Technology stocks which represent 25% of US markets have been top performers for years.  After valuations drifted sideways or downward over the summer, Tech was up 12% to 27% in October.  Tech excludes stocks like Google or Facebook which are in Communications and Amazon which is in Consumer Cyclicals.

The weakest market segment was in bonds.  As rates begin to increase, the value of bonds has begun to decline as investors look for higher returns.  While most of the early increases in rates are shorter in maturity, longer-term rates will adjust higher over time.  Whether it is long-dated bonds or high yield debt, these two areas of the market appear to represent the most downside risk.  As an example, a 0.2% increase in the yield on 10 year Treasuries eliminates one full year of interest from returns.

Looking at the Dow 30, the trailing Price-to-Earnings Ratio (P/E ratio) was 23x at the end of the month.  Stated differently, stocks were valued at 23 years of earnings.  If we compare this with 25.7x from one year ago, you can see that valuations have become more reasonable.  Looking at the forward P/E ratio which uses 2022 earnings estimates, the ratio improves from 22.3x to 18.8x.  What this tells us is that the value of the index is higher than last year, but the cost of the underlying stocks has improved.  Better prices means that the dividend yield has fallen from 2.3% last year to 1.8% for this index.

The S&P 500 had a trailing P/E ratio of 29.3x at the end of October which is significantly better than the pricey 37.3x level of one year ago.  Looking at 2022, the P/E is expected to decline to a more reasonable 22.4x.  Due to the emphasis on large tech stocks with this index, the dividend yield at 1.3% is 0.5% behind the Dow 30 and 0.5% lower than 2020.

Negative real rates create a near-perfect financing market for large corporations.  As a reminder, negative real rates occur when the borrowing rate is lower than the inflation rate.  While this negative real rate cycle will not last forever, the Federal Reserve have made it clear that they intend on maintaining a loose monetary policy for longer than most expect.  While the discontinuation of the Fed’s $30 billion/month bond purchase program will lead to higher rates, the Fed have no intent of raising the Fed Funds rate until 2023.

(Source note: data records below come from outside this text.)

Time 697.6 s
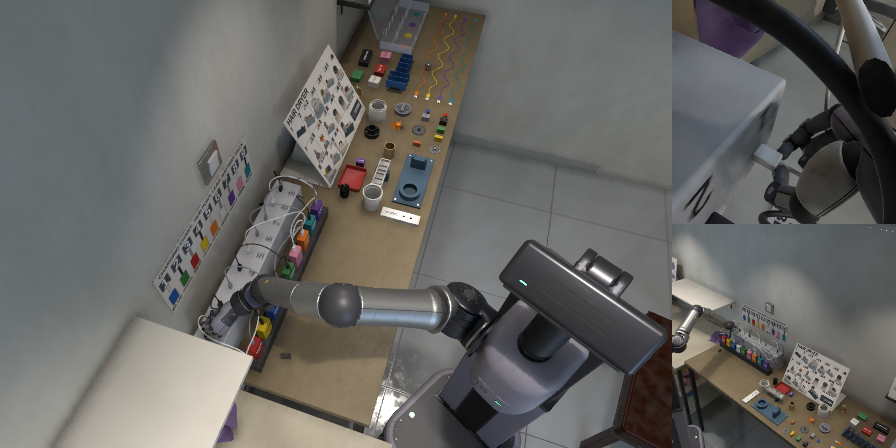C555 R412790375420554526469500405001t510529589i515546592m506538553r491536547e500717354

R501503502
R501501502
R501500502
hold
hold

While we can expect a slowing in the economy as oil, food and housing costs impact consumer spending, demand remains stronger than supply globally.  So long as the economic environment is supported by strong demand across the world, it is unlikely that we will see a significant decline in stock valuations.  With additional federal spending expected from infrastructure work, economic conditions are expected to remain strong for equities.